Key takeaway: There is a need for greater quality control in the Canadian legal cannabis market, and likely globally, to ensure labels reflect accurate dosing information.
A new study published on June 5, 2024 in JAMA Open Network, a medical journal published by the American Medical Association, confirms “discrepancies” in the information displayed on goods containing cannabis oil.
This is believed to be the first Canadian study about the labeling of regulated products containing cannabis oil.
To discover these findings, oral cannabis oil products available on the Ontario Cannabis Store (OCS) website were tracked with 30 products randomly selected that were available at least twice during the tested period. Amounts of CBD and THC in each product were then quantified using “high-performance liquid chromatography at the Centre for Microbial Chemical Biology at McMaster University (Federal cannabis regulations indicate that the allowable variability for extracts is 15% above or below the product’s labeled amount.)”
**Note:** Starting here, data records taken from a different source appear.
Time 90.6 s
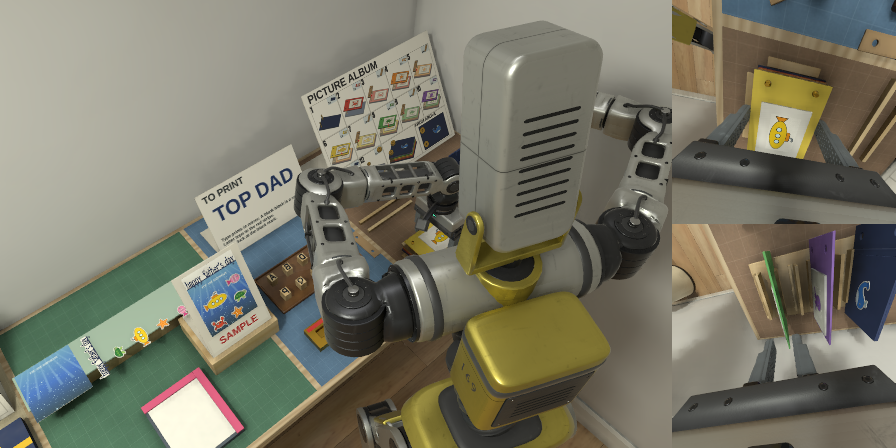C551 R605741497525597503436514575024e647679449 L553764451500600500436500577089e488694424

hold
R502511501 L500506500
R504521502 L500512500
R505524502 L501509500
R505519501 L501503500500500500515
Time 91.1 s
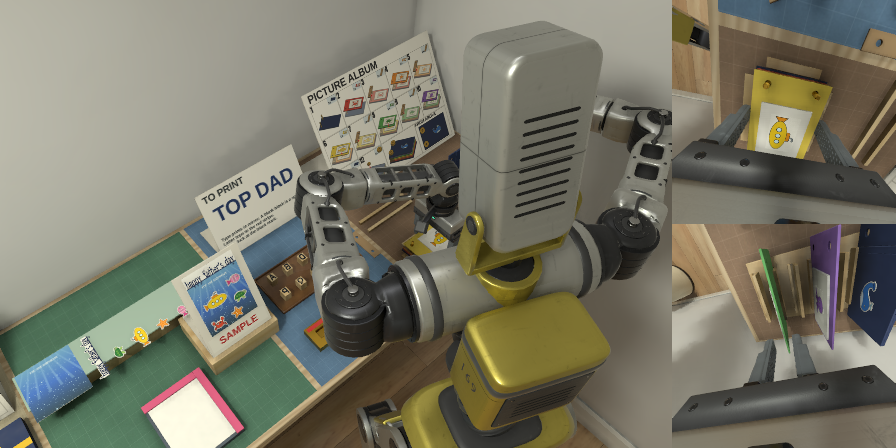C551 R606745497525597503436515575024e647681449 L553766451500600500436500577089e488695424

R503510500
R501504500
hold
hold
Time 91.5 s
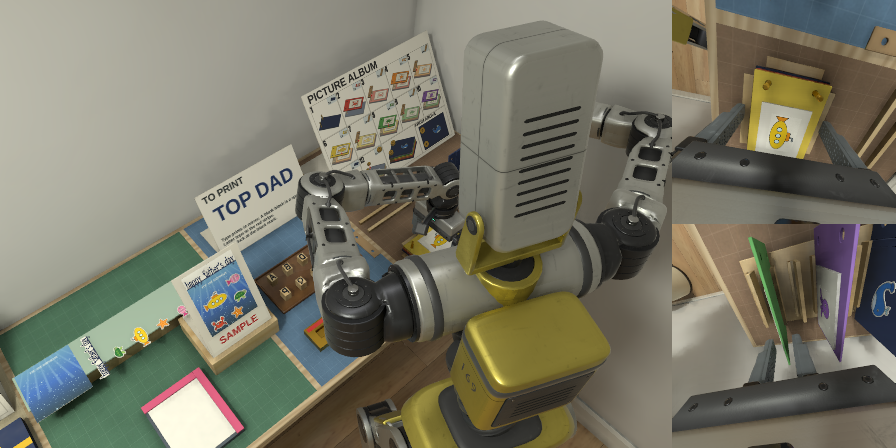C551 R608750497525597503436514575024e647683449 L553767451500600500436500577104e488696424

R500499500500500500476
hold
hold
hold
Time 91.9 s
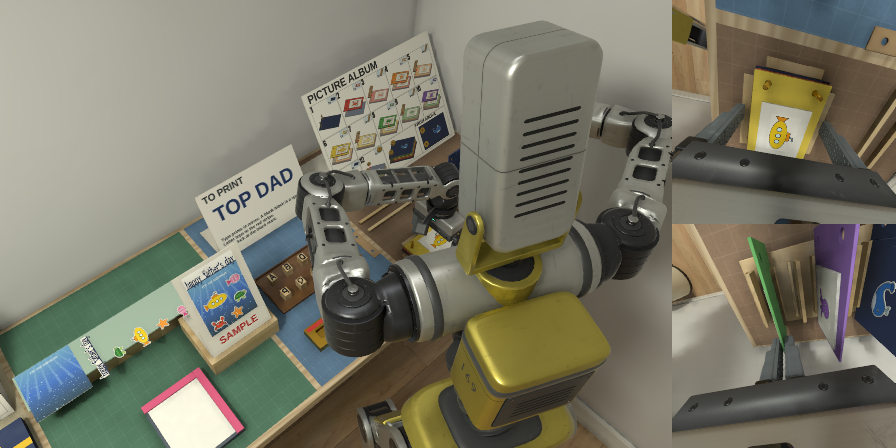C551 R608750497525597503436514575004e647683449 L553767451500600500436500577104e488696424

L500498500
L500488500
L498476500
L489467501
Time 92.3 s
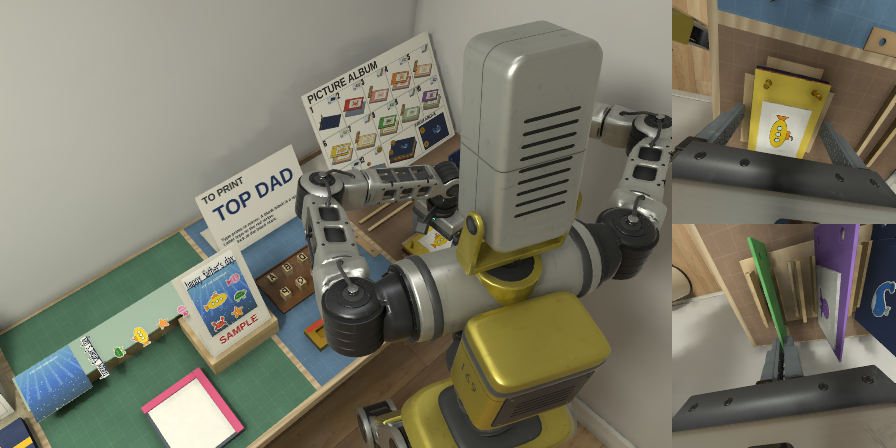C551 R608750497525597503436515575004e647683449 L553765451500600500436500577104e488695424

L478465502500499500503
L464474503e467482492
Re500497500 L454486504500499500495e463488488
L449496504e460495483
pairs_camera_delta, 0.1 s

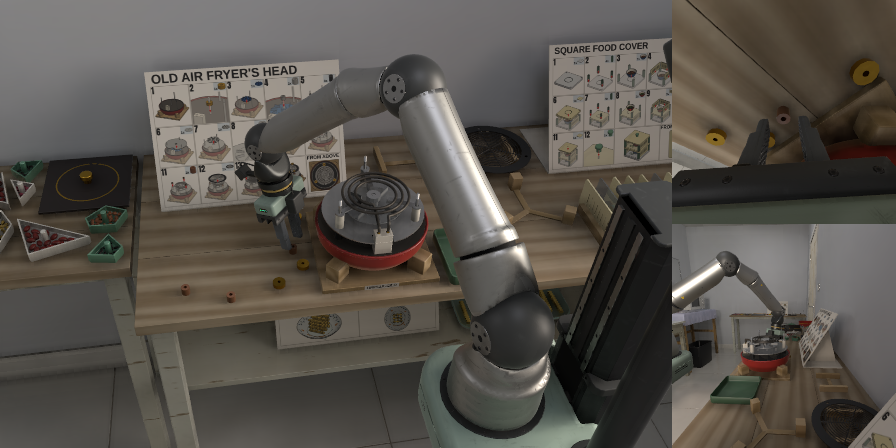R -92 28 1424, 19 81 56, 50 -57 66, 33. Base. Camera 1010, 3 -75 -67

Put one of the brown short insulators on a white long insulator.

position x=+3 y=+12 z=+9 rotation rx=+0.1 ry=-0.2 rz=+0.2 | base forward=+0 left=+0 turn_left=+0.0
The results showed one-third of purchased products differed from their online THC and CBD descriptions, and 16.7% had conflicting information on the physical label.
These findings suggest that inaccurate labeling of cannabis oil products in the legal Canadian market is all too common, with most discrepancies due to labeling products with greater THC or CBD content than was present. The good news is that no products contained more THC than labeled at an amount that would be expected to have substantively different psychoactive effects. Mislabeling the amount of THC or CBD in a cannabis product can lead to inaccurate dosing for medical consumers obtaining products from the non-medical market.
According to the report, an important takeaway is that these findings suggest a need for greater quality control in the Canadian legal cannabis market and undermine the assumption that a legal market is an assurance of accurate labeling.